It looks like the Supreme Court may not decide the corporate liability issue this year after all. An order just came out asking both sides to submit a new round of briefing on extraterritoriality -- the question of whether and when the Alien Tort Statute (ATS) covers violations of international law that were committed outside the United States.
During the Kiobel oral arguments last week, several Justices raised questions about when a case arising abroad should be heard in U.S. courts. In response, Paul Hoffman pointed out that there's nothing unusual about "transnational" tort litigation. Foreigners have always been able to sue other foreigners in U.S. courts over conduct that occurred anywhere in the world.
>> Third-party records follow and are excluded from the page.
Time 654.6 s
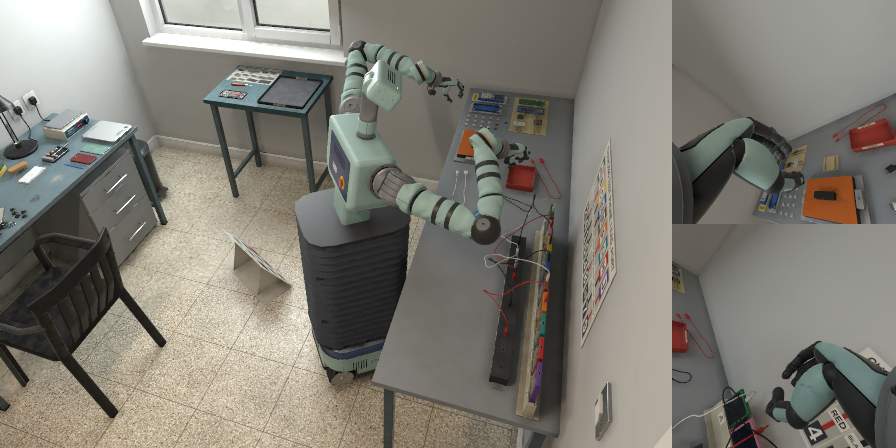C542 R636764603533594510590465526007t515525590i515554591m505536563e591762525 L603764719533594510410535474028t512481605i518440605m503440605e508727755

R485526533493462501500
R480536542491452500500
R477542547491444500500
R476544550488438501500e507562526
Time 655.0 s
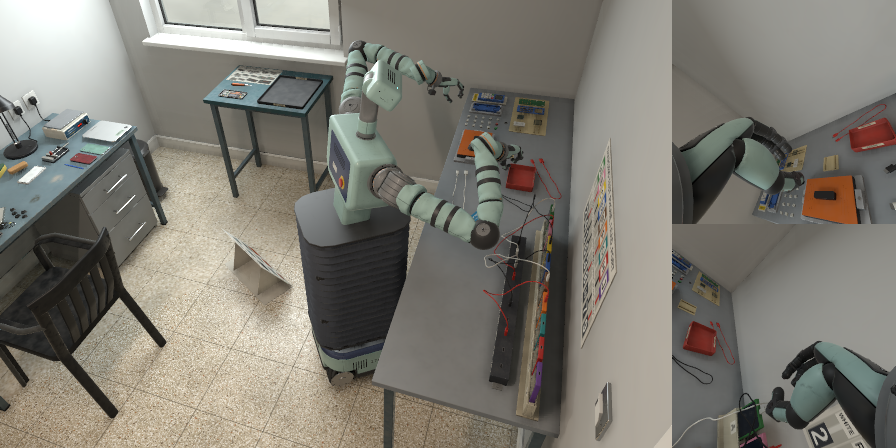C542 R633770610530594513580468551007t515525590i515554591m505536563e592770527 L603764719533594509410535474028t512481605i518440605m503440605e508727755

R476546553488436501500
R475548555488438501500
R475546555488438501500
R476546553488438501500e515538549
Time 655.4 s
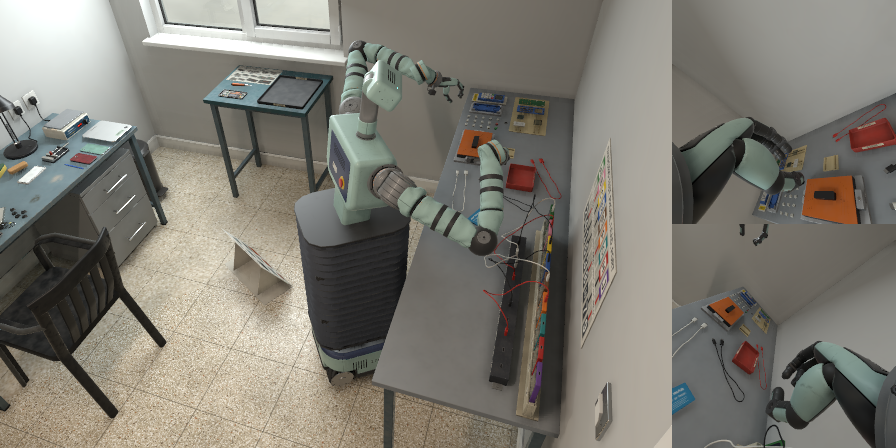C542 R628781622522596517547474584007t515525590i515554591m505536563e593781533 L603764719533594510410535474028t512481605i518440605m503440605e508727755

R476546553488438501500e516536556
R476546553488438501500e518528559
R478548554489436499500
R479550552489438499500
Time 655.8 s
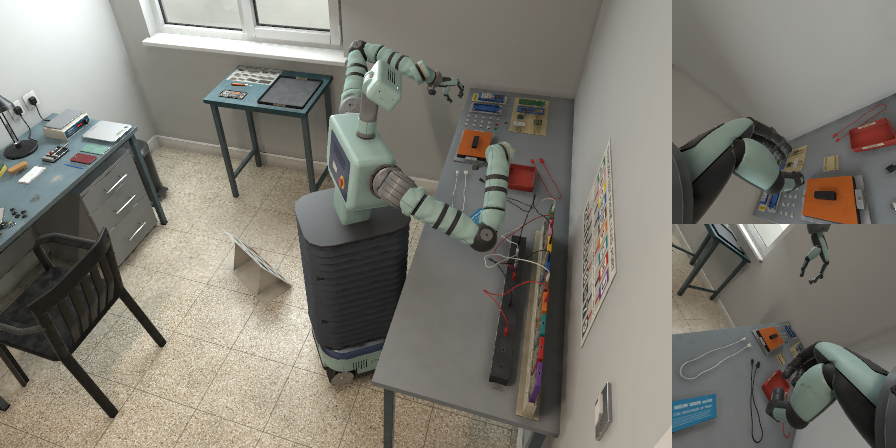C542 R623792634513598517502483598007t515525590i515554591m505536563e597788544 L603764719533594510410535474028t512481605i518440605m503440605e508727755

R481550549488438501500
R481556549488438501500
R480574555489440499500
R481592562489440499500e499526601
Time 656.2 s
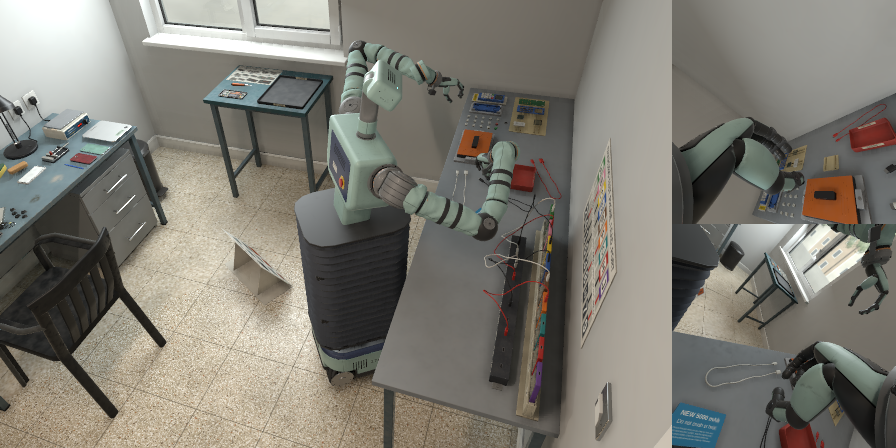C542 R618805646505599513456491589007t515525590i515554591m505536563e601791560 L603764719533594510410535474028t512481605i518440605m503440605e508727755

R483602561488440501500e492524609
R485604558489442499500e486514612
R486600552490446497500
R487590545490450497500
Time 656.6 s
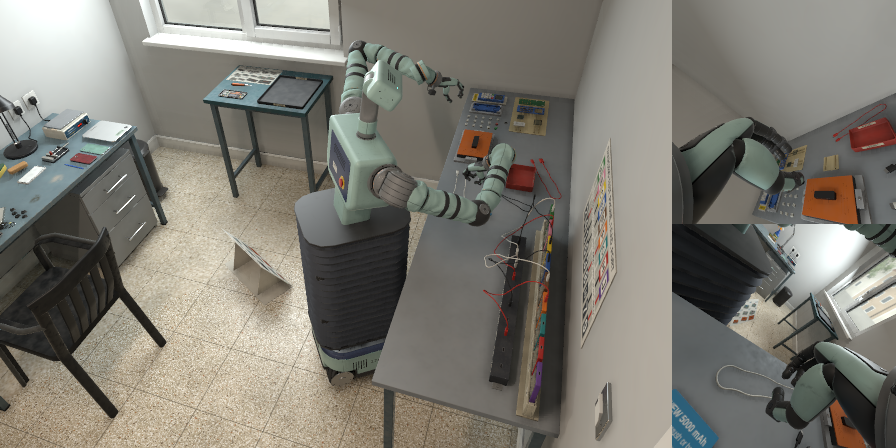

Our courts have doctrines to deal with these sorts of cases and can dismiss them if they truly don't belong here. Based on his own comments, even Justice Kennedy seemed to recognize that Filartiga v. Peña-Irala -- the first modern ATS lawsuit, in which a foreigner successfully sued a foreigner over torture that happened in Paraguay, and which has previously been endorsed by the Supreme Court -- was rightly heard and decided in the United States.
Fortunately, the legal justification for hearing cases between foreigners based on foreign conduct, so long as the defendant is found in the U.S., is well established. In fact, the tradition of hearing transnational cases goes back to beyond the founding of the United States. I'm confident that the Court will follow centuries of undisputed legal precedent and affirm the use of the ATS as a means of redress for the worst human rights abuses, wherever they are committed.